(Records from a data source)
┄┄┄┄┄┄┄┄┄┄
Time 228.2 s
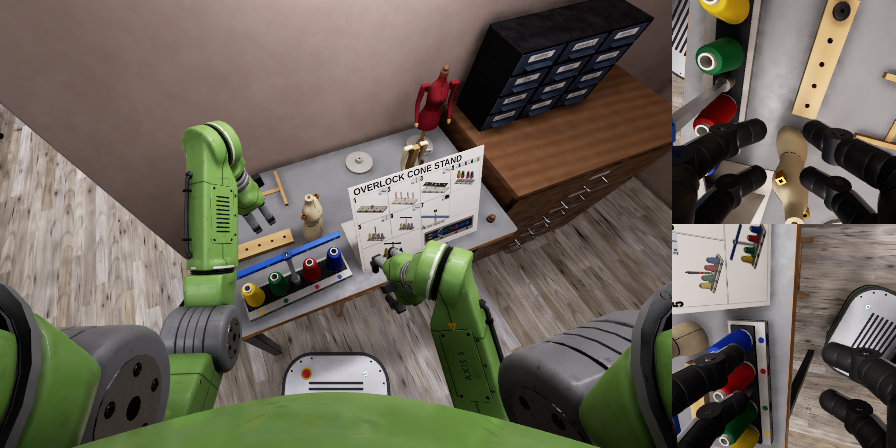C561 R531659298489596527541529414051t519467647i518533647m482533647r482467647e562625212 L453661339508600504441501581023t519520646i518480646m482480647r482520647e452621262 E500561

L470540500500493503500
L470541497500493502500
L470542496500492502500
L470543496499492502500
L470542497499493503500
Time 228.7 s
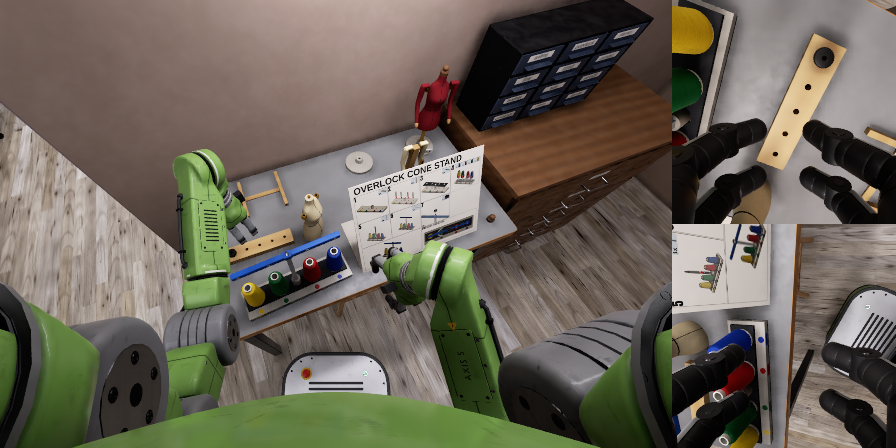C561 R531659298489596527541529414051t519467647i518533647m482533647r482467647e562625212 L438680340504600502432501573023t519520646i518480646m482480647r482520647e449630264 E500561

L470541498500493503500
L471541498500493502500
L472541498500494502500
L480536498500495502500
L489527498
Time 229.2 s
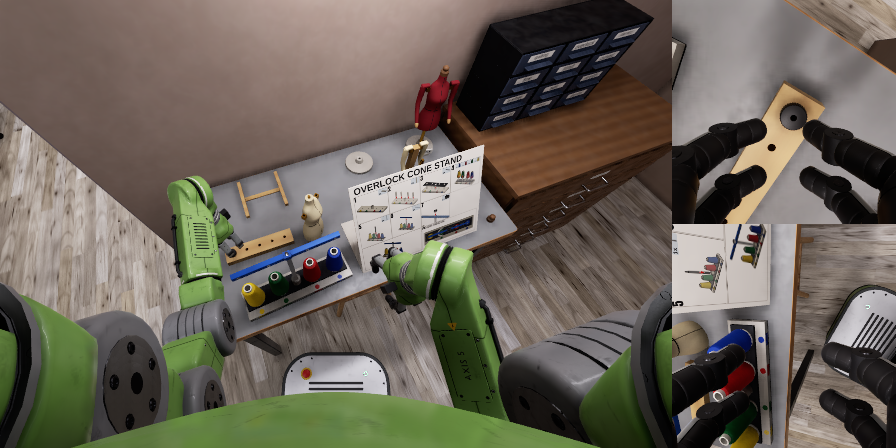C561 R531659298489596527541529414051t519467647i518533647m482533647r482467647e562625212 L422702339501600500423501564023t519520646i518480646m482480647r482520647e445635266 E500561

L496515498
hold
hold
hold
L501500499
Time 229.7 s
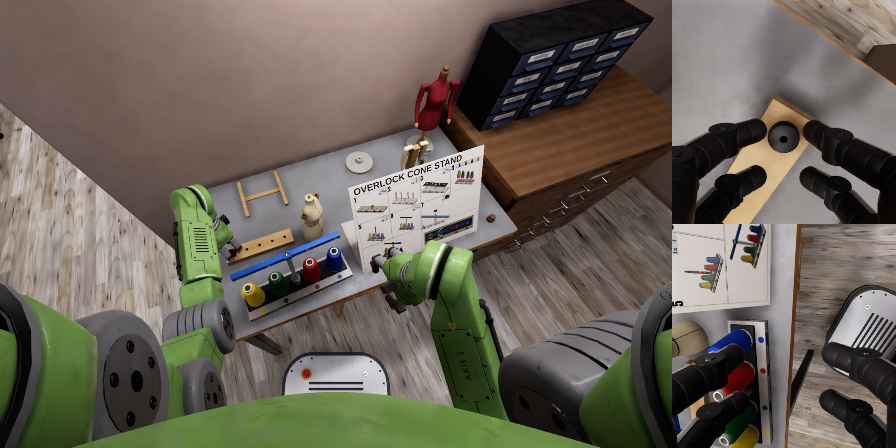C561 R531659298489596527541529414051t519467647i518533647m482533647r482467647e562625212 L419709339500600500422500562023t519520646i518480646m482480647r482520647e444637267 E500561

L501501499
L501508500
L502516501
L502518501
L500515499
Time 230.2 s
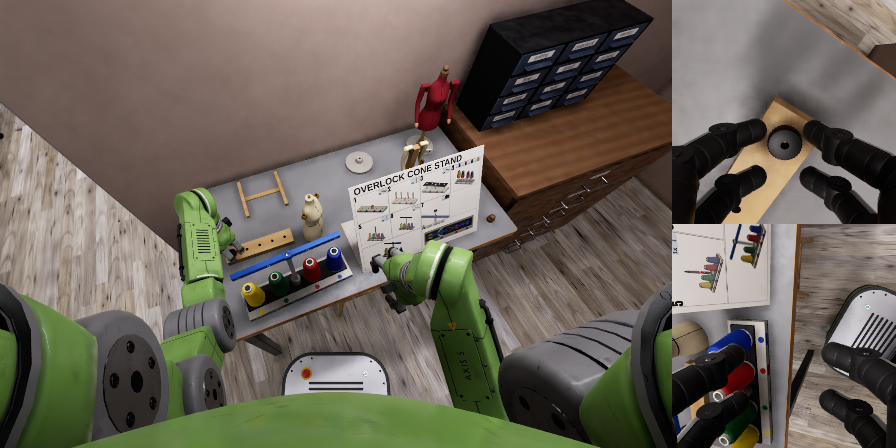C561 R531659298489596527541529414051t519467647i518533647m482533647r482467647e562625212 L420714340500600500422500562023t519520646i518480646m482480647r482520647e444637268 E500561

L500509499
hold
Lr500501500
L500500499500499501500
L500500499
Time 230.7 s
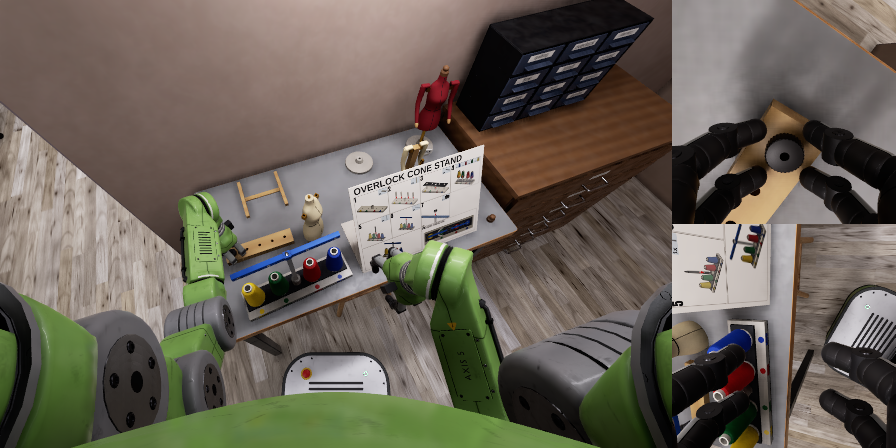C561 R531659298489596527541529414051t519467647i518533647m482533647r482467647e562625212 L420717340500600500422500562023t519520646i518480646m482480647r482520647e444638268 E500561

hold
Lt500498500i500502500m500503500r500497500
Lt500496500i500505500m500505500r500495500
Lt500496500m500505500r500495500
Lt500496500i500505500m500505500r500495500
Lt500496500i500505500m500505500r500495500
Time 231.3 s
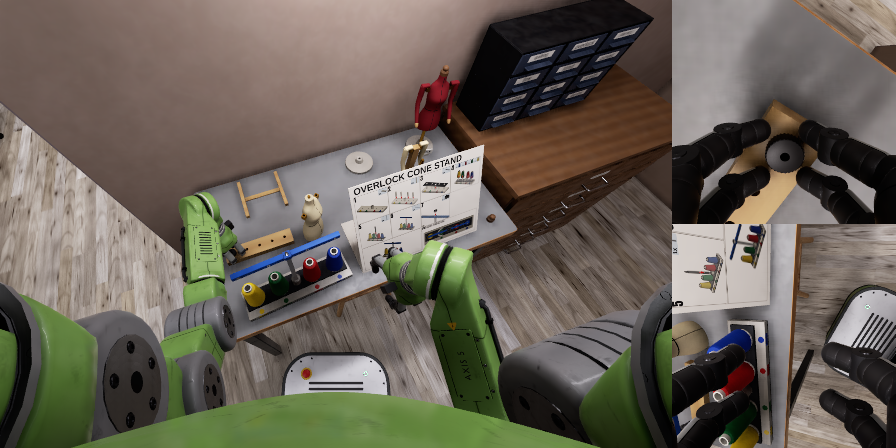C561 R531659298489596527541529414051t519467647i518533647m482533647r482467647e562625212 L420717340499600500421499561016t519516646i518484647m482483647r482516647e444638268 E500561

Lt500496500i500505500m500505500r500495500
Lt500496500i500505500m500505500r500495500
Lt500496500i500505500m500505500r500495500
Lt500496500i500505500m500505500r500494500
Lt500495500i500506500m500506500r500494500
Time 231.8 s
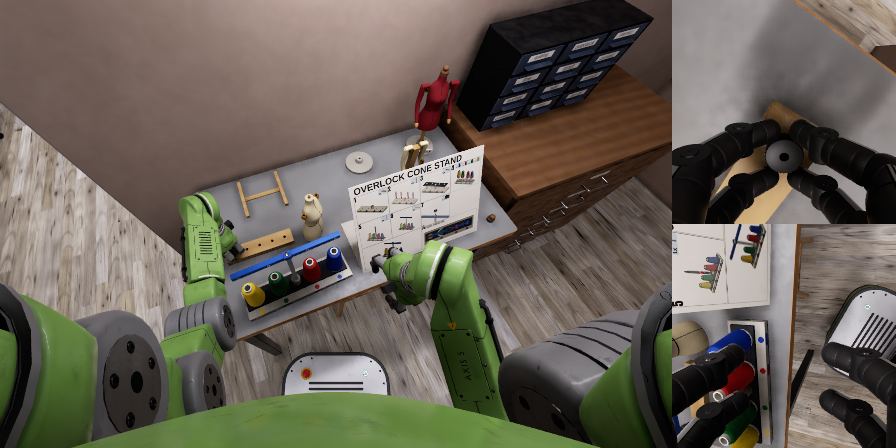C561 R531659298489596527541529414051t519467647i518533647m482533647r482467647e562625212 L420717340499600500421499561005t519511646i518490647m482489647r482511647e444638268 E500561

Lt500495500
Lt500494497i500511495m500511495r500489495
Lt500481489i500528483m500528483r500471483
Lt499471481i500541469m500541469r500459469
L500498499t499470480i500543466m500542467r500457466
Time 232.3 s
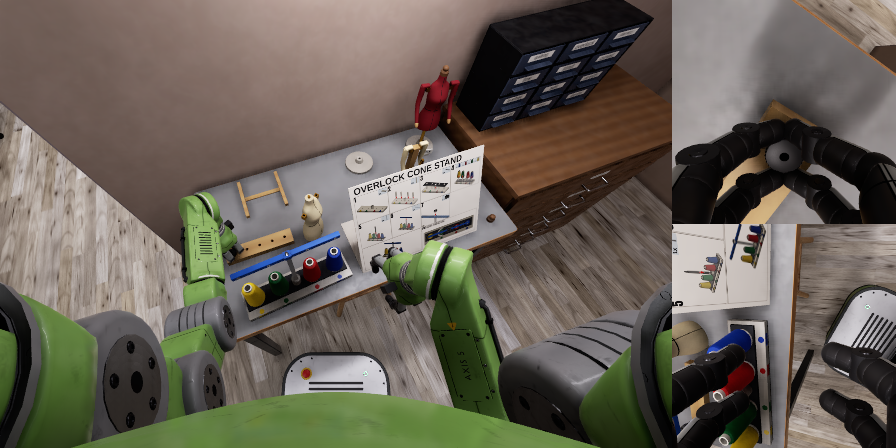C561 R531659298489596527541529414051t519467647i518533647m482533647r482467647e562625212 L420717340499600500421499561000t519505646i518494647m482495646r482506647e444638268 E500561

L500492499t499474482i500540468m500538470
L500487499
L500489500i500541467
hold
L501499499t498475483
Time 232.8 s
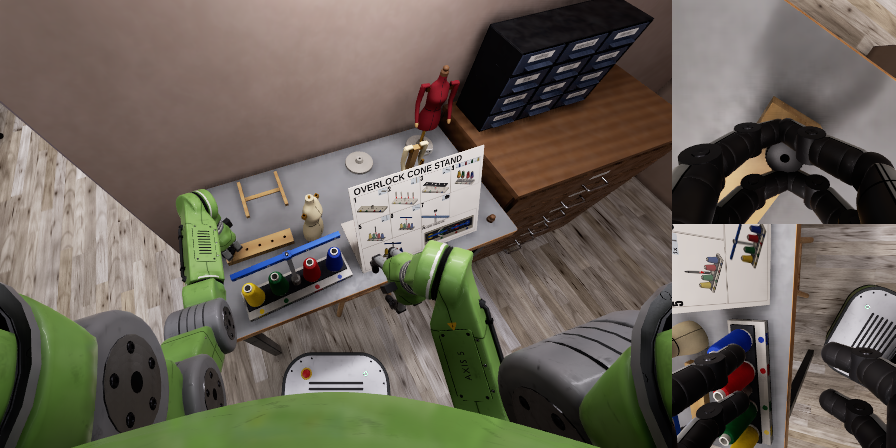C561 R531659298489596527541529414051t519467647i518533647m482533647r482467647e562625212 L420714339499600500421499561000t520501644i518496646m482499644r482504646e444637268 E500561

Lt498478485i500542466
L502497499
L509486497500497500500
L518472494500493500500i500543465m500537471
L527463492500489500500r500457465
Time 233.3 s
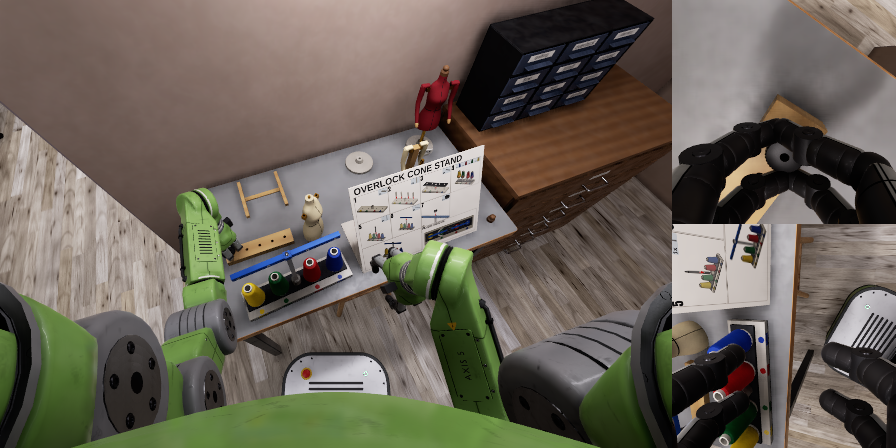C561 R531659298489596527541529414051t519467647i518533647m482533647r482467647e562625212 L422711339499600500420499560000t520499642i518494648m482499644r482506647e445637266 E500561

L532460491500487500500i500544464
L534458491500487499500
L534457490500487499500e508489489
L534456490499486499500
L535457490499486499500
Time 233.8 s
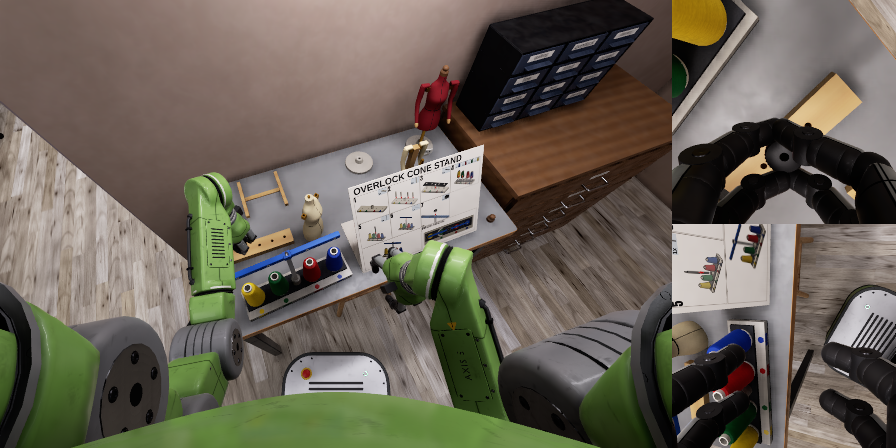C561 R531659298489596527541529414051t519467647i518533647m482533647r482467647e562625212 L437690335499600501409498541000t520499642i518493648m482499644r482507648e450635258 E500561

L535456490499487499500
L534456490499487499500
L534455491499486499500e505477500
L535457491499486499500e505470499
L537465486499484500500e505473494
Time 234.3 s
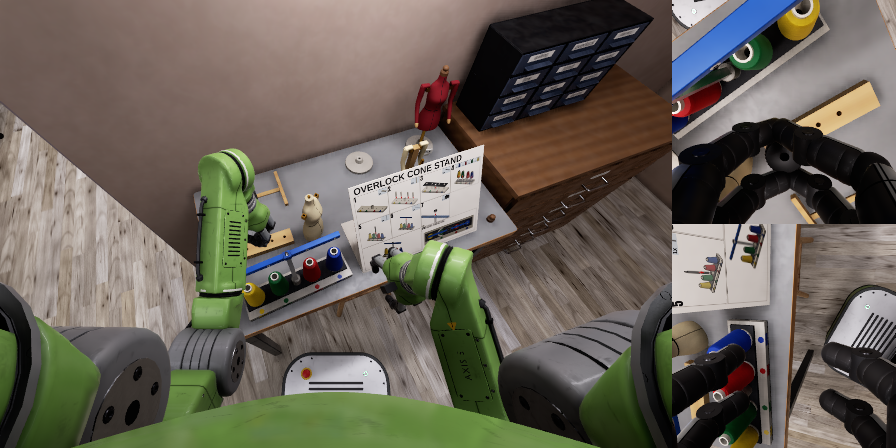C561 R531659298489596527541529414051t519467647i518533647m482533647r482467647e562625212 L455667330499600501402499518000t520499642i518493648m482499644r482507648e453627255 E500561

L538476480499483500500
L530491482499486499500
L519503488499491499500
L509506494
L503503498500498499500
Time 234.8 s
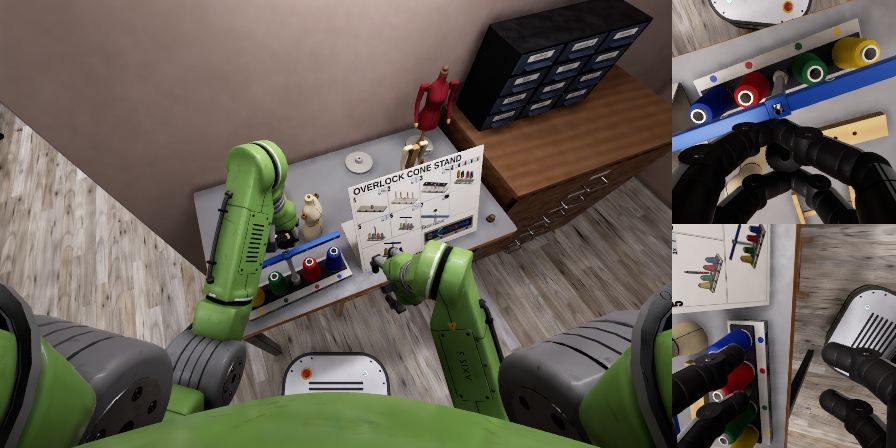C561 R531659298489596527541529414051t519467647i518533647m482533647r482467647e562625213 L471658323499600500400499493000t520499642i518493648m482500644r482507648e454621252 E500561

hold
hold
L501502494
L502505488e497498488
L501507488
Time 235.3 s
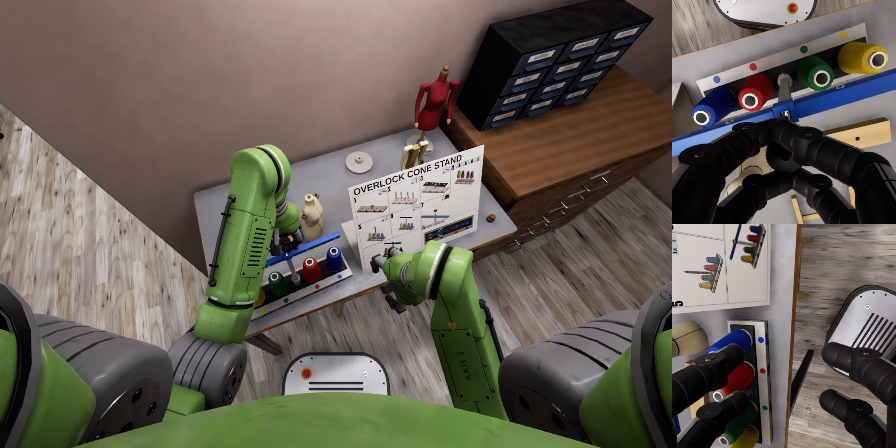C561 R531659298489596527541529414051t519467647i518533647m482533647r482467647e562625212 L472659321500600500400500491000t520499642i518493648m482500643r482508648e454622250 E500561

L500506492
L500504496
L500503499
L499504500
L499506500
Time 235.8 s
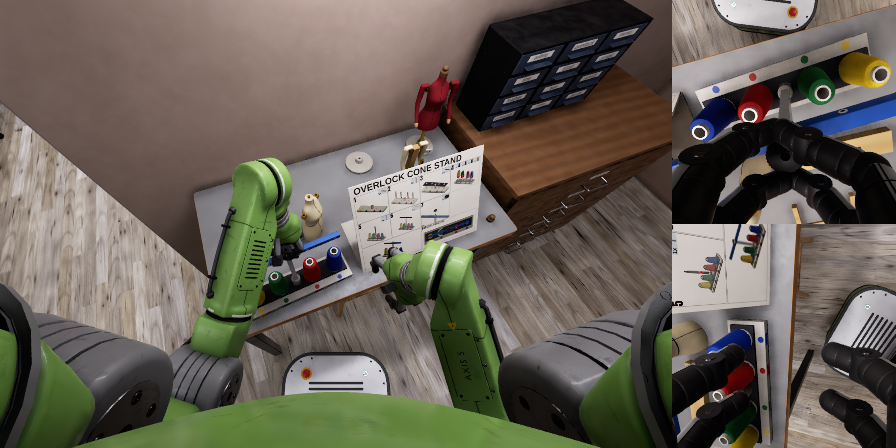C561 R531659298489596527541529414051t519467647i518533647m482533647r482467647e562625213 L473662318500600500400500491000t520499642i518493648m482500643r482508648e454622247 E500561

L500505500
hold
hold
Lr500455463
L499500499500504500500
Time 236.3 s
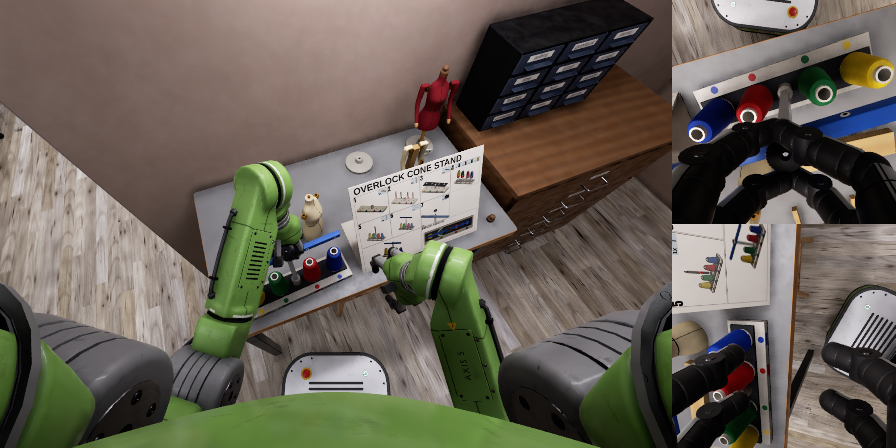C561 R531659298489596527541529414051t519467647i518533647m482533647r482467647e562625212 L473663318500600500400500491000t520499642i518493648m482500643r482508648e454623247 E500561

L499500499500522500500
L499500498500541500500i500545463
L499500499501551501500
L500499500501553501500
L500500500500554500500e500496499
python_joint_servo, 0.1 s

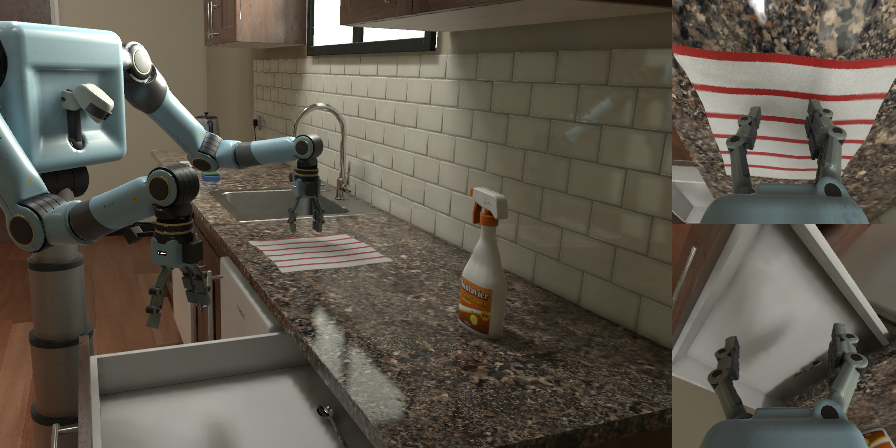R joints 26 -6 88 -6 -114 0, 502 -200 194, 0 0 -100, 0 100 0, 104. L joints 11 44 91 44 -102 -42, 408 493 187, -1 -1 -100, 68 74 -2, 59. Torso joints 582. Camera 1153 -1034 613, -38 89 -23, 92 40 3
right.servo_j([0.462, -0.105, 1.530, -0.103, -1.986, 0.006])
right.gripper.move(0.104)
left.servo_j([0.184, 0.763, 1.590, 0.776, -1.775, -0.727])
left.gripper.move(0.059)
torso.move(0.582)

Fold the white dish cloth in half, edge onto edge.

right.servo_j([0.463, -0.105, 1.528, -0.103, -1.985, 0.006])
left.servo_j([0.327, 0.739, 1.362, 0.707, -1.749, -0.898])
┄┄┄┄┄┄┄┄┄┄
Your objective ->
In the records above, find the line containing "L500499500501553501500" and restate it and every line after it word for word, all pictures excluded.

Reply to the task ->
L500499500501553501500
L500500500500554500500e500496499
python_joint_servo, 0.1 s

R joints 26 -6 88 -6 -114 0, 502 -200 194, 0 0 -100, 0 100 0, 104. L joints 11 44 91 44 -102 -42, 408 493 187, -1 -1 -100, 68 74 -2, 59. Torso joints 582. Camera 1153 -1034 613, -38 89 -23, 92 40 3
right.servo_j([0.462, -0.105, 1.530, -0.103, -1.986, 0.006])
right.gripper.move(0.104)
left.servo_j([0.184, 0.763, 1.590, 0.776, -1.775, -0.727])
left.gripper.move(0.059)
torso.move(0.582)

Fold the white dish cloth in half, edge onto edge.

right.servo_j([0.463, -0.105, 1.528, -0.103, -1.985, 0.006])
left.servo_j([0.327, 0.739, 1.362, 0.707, -1.749, -0.898])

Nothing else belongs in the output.